1)I have reviewed this annual report on Form 10-K of Six Flags Entertainment Corporation;
2)Based on my knowledge, this report does not contain any untrue statement of a material fact or omit to state a material fact necessary to make the statements made, in light of the circumstances under which such statements were made, not misleading with respect to the period covered by this report;
3)Based on my knowledge, the financial statements, and other financial information included in this report, fairly present in all material respects the financial condition, results of operations and cash flows of the registrant as of, and for, the periods presented in this report;
4)The registrant's other certifying officer and I are responsible for establishing and maintaining disclosure controls and procedures (as defined in Exchange Act Rules 13a-15(e) and 15d-15(e)) and internal control over financial reporting (as defined in Exchange Act Rules 13a-15(f) and 15d-15(f)) for the registrant and have:
a.Designed such disclosure controls and procedures, or caused such disclosure controls and procedures to be designed under our supervision, to ensure that material information relating to the registrant, including its consolidated subsidiaries, is made known to us by others within those entities, particularly during the period in which this report is being prepared;
b.Designed such internal control over financial reporting, or caused such internal control over financial reporting to be designed under our supervision, to provide reasonable assurance regarding the reliability of financial reporting and the preparation of financial statements for external purposes in accordance with generally accepted accounting principles;
c.Evaluated the effectiveness of the registrant's disclosure controls and procedures and presented in this report our conclusions about the effectiveness of the disclosure controls and procedures, as of the end of the period covered by this report based on such evaluation; and
d.Disclosed in this report any change in the registrant's internal control over financial reporting that occurred during the registrant's most recent fiscal quarter (the registrant's fourth fiscal quarter in the case of an annual report) that has materially affected, or is reasonably likely to materially affect, the registrant's internal control over financial reporting; and
5)The registrant's other certifying officer and I have disclosed, based on our most recent evaluation of internal control over financial reporting, to the registrant's auditors and the audit committee of the registrant's board of directors (or persons performing the equivalent functions):
a.All significant deficiencies and material weaknesses in the design or operation of internal control over financial reporting which are reasonably likely to adversely affect the registrant's ability to record, process, summarize and report financial information; and
b.Any fraud, whether or not material, that involves management or other employees who have a significant role in the registrant's internal control over financial reporting.

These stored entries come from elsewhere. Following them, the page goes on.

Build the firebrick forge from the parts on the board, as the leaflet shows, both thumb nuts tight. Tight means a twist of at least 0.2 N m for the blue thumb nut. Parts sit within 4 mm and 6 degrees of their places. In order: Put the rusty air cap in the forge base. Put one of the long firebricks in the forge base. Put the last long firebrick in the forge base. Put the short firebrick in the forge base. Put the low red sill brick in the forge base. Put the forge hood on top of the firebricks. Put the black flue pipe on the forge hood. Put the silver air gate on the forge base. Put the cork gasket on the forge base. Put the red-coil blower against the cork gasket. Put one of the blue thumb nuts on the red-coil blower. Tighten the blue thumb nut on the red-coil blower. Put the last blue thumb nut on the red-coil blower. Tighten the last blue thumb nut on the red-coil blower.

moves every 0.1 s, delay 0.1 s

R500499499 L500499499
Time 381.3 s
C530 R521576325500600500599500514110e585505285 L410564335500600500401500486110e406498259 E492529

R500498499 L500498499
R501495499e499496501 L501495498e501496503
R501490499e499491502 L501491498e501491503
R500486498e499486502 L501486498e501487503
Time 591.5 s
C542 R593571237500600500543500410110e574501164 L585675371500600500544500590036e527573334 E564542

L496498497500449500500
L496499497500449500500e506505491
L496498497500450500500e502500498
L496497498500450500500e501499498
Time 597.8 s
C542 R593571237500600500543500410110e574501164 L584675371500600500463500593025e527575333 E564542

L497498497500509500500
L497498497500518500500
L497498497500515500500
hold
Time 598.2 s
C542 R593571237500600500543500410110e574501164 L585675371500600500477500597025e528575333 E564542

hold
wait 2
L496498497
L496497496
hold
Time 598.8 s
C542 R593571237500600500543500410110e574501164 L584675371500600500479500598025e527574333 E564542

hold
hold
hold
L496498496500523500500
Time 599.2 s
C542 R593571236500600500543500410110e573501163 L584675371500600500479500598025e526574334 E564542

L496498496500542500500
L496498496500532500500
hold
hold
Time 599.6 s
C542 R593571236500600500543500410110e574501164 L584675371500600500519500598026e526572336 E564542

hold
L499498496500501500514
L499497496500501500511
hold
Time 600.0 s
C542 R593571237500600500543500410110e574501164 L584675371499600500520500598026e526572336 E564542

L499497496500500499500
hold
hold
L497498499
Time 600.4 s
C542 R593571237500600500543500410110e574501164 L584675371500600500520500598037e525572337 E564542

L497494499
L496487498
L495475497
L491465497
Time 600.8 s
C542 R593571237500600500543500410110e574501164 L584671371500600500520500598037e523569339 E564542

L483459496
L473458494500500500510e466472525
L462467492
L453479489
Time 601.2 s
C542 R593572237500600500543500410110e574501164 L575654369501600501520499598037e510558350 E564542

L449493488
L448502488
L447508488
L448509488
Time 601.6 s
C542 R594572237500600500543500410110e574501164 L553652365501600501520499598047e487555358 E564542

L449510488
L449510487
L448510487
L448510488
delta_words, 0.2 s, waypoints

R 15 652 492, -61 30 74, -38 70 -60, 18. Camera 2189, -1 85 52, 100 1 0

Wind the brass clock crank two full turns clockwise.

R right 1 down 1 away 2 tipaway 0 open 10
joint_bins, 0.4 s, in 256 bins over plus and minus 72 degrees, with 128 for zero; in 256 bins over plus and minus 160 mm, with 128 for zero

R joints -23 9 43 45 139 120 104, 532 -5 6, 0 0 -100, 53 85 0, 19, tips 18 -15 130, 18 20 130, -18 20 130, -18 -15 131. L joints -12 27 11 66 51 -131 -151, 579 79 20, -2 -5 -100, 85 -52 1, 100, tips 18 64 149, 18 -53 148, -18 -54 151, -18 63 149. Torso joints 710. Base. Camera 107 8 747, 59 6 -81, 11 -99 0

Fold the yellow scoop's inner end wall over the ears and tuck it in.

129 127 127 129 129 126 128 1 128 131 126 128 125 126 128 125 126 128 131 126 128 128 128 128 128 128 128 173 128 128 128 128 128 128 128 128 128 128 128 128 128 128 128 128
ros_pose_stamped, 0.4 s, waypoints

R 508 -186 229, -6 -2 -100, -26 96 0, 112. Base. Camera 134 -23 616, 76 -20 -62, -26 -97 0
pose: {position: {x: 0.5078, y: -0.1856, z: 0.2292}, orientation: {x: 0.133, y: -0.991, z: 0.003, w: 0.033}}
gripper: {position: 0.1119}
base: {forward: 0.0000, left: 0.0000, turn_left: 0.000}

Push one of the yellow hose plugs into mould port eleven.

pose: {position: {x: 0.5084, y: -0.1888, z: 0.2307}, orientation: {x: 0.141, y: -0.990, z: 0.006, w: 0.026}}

Date:February 26, 2026 /s/ Brian Witherow
 Brian Witherow
 Chief Financial Officer


Exhibit 32
CERTIFICATIONS PURSUANT TO 18 U.S.C. SECTION 1350, AS ADOPTED
PURSUANT TO SECTION 906 OF THE SARBANES-OXLEY ACT OF 2002
In connection with the Annual Report of Six Flags Entertainment Corporation (the "Company") on Form 10-K for the period ended December 31, 2025, as filed with the Securities and Exchange Commission on the date hereof (the “Report”), each of the undersigned officers of the Company certifies, pursuant to 18 U.S.C. Section 1350, as adopted pursuant to Section 906 of the Sarbanes-Oxley Act of 2002, that to our knowledge:
1.The Report fully complies with the requirements of Section 13(a) or 15(d) of the Securities Exchange Act of 1934; and
2.The information contained in the Report fairly presents, in all material respects, the financial condition and results of operations of the Company.
 
February 26, 2026
 
/s/ John Reilly
John Reilly
President and Chief Executive Officer
/s/ Brian Witherow
Brian Witherow
Chief Financial Officer
The foregoing certification is being furnished solely pursuant to 18 U.S.C. Section 1350 and is not being filed as part of the Report or as a separate disclosure document.